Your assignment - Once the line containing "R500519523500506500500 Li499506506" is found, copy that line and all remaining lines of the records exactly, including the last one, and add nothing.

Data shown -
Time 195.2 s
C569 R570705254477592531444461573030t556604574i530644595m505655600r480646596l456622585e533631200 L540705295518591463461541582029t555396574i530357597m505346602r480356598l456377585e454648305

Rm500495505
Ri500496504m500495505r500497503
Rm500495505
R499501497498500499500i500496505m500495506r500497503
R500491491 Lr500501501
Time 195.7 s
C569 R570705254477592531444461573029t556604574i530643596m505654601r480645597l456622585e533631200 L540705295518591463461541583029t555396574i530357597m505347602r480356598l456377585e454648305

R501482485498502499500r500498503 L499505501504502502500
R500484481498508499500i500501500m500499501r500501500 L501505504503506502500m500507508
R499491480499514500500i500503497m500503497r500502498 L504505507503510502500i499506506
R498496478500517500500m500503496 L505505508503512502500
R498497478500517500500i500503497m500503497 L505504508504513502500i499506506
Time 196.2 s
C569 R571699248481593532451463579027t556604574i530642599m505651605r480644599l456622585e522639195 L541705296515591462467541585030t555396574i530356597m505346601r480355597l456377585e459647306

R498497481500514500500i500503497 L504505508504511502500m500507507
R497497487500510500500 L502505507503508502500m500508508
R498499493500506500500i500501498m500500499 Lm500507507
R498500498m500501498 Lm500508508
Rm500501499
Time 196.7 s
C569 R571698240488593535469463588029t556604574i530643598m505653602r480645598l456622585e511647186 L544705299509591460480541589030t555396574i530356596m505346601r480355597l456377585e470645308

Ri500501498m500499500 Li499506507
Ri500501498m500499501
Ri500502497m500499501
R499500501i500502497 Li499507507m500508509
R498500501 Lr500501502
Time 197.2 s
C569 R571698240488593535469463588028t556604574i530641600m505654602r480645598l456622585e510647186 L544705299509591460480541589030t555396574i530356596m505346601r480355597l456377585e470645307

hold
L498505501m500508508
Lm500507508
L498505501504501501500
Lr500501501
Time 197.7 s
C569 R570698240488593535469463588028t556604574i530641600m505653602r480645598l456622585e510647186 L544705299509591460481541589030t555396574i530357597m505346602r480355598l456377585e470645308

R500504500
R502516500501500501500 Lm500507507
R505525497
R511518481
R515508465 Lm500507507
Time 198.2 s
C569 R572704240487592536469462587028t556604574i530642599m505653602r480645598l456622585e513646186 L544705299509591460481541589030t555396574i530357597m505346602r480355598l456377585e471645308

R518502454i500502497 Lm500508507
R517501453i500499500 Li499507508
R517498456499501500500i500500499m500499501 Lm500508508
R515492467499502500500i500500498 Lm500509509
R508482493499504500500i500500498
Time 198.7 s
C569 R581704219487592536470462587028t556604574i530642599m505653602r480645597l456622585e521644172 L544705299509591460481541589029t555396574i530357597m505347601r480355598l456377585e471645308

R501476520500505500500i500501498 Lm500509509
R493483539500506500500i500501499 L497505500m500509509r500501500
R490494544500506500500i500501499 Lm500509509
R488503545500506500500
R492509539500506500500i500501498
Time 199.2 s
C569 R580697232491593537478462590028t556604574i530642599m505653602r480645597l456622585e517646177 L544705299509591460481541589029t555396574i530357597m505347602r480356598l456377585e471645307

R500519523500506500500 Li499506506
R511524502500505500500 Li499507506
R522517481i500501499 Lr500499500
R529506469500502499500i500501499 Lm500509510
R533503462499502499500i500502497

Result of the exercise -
R500519523500506500500 Li499506506
R511524502500505500500 Li499507506
R522517481i500501499 Lr500499500
R529506469500502499500i500501499 Lm500509510
R533503462499502499500i500502497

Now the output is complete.